Normal earners should prefer a long interest binding Behringen, August 23, 2013. Construction money is still historically cheap. This applies to all interest periods. Still cheaper, builders can sometimes finance their real estate with a variable rate mortgage loan. But the possible interest saving face increased risks in financing, warns the protection community for e.V end of construction finanzier”in Munich (www.finanzierungsschutz.de).

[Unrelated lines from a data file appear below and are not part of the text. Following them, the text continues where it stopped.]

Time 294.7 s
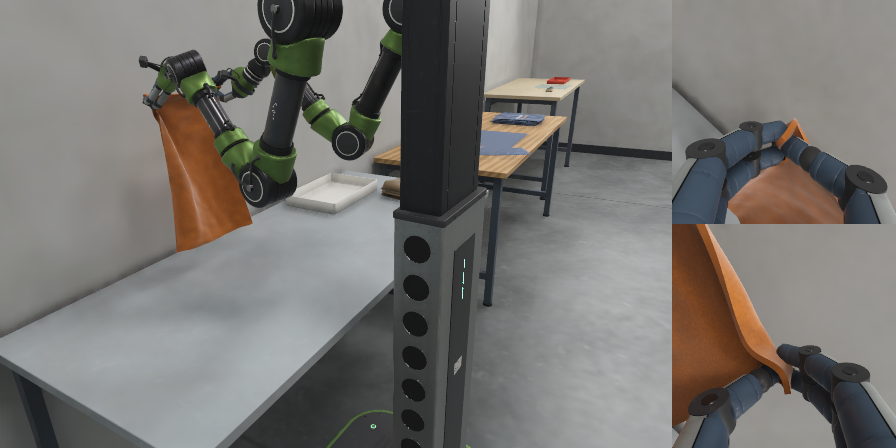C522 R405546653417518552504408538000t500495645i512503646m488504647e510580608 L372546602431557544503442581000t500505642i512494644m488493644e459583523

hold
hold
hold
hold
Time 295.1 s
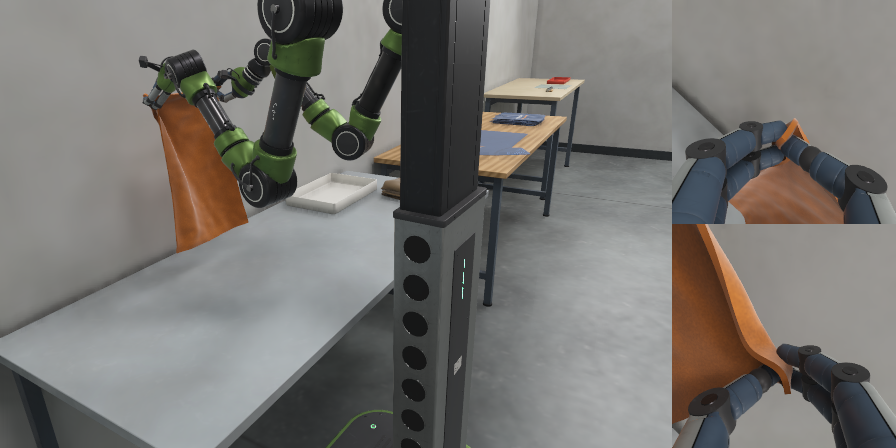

Normal earners should choose a maximum interest rate of home financing. In all common run-time segments (5, 10, 15 and 20 years) mortgage loan cost approximately 3 percentage points less than the long-term average (stand: early August 2013; more on the Internet at). At an interest rate of 15 years, for example the cost advantage for an investor with 250,000 euro summed up to home loan more than 100,000 euros. Who this money in addition to the ongoing repayment, in the repayment of the loan say invested, much more than the half of his home has relief in the subsequent follow-up financing”, Florian Haas, Chairman of the Schutzgemeinschaft calculates. The conclusion of a variable rate mortgage loan can be significantly cheaper. The reason: The interest rate of loans with longer codification is based on the capital market returns, especially to the overall interest of mortgage Pfandbriefe. Bar for variable interest rate home equity loans is the 3-month Euribor money market rate regularly.

Banks calculate this as soon as they borrow money with each other for three months to. Currently (early August 2013) the 3-month Euribor is around 0.23 percent, the yield on mortgage bonds with 10 years to maturity 2.10 percent almost. The difference of about 1.8 percentage points, builders close currently make a very good business with a variable mortgage loan. “This can work, but doesn’t”, Haas warns. Because how much interest banks and savings banks for a variable mortgage loan require, in the main the own profit targets, as well as the business policy of the institution depends.